Dice Wikipedia, esa suerte de Larousse poco fiable que ‘nunca nadie usa’, que es crítico de televisión, experto en moda, columnista, escritor, pensador, mago, bloguero, actor, guionista y colaborador de televisión. Lo de mago confieso que me ha dejado un poco descolocada. En cuanto a lo demás, me lo creo todo. Porque Bob Pop (Madrid, 1971) es todas las cosas que quiere ser y además, -y esto da un poco de rabia- las es bien. Además de lo profesional, Roberto Enríquez es alguien sin complejos, sin pelos en la lengua, con mucha verdad y con una vida que se le nota en cada frase. Es, también, gay y una persona con discapacidad. Ninguno de los rasgos hasta ahora citados le definen, aunque todos han curtido una personalidad que le ha llevado a ser uno de los hombres más respetados dentro de lo que llaman ‘cultura pop’ en España.
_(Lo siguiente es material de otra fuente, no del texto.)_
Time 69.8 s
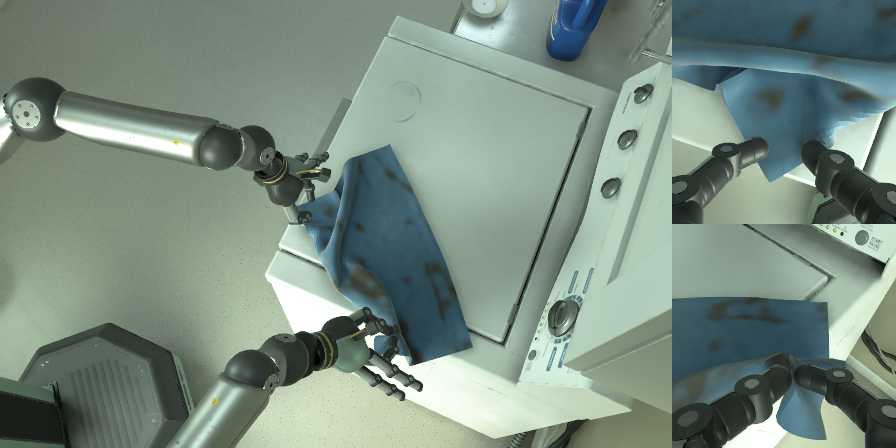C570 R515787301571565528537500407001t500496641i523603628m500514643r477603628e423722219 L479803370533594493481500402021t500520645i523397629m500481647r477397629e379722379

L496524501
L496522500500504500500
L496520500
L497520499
Da igual si hablamos de teatro, televisión o narrativa. Ya les decía que esta suerte de hombre orquesta del siglo XX se mete en todas y sale indemne y fortalecido de cada una de ellas. Dice que la silla -de la que depende debido al avance de la Esclerosis Múltiple que padece- le quita tiempo «de parque» y se lo de «para pensar». Una silla que marca, en una sociedad pocas veces accesible, que le señala y le recuerda que el paso del tiempo está ahí. «Como para cada uno de nosotros», le comento. Aunque nos esforcemos por olvidarlo cada día. Este jueves estará en Mieres, en el Festival Fiasco, presentando su monólogo Hablar no sirve. De nada, una pieza sobre la dependencia, la vulnerabilidad y la incomodidad que se genera tanto en el escenario como en la vida.
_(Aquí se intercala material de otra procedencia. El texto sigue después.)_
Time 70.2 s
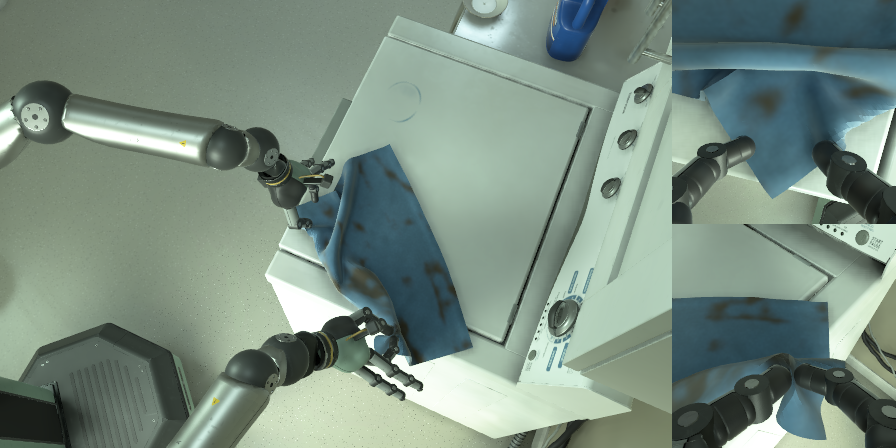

Vienes a presentar Hablar no sirve de nada dentro de Fiasco. El título suena a declaración de intenciones. ¿Es un gesto de provocación?
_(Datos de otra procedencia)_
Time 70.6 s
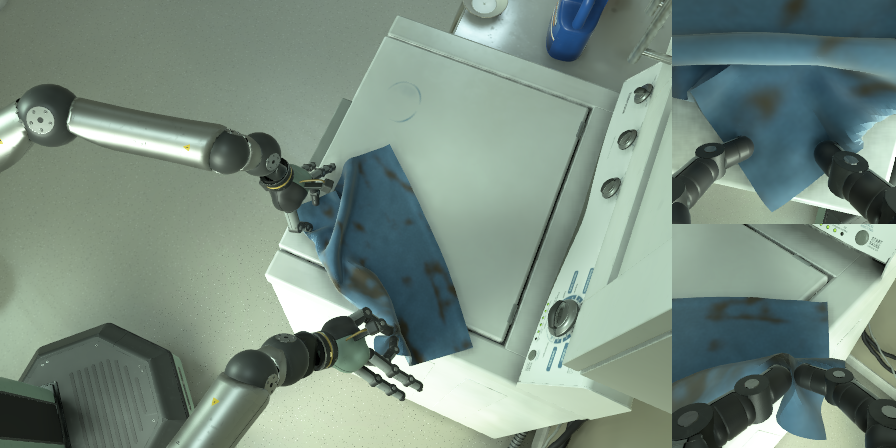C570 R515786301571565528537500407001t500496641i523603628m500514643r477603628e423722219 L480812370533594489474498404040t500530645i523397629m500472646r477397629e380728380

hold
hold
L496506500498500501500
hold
Sí, en realidad es una provocación. Es una pieza de texto, un monólogo imposible que acaba siendo un diálogo entre mi asistente personal y yo. Lo que empieza siendo una provocación acaba siendo también una forma de explicar que, a veces, es imposible encontrar la palabra precisa. Pero si hablar no sirve de nada, no hacerlo tampoco. Y limitarse solo a hablar, sin actuar, tampoco sirve de nada. Es una llamada a la acción, al baile y al cambio.
En tus intervenciones públicas hablas con mucha naturalidad de tu enfermedad. Te has expuesto mucho, pero no desde la vulnerabilidad sino desde la rutina, desde la continuidad. Creo que eso conecta con la gente.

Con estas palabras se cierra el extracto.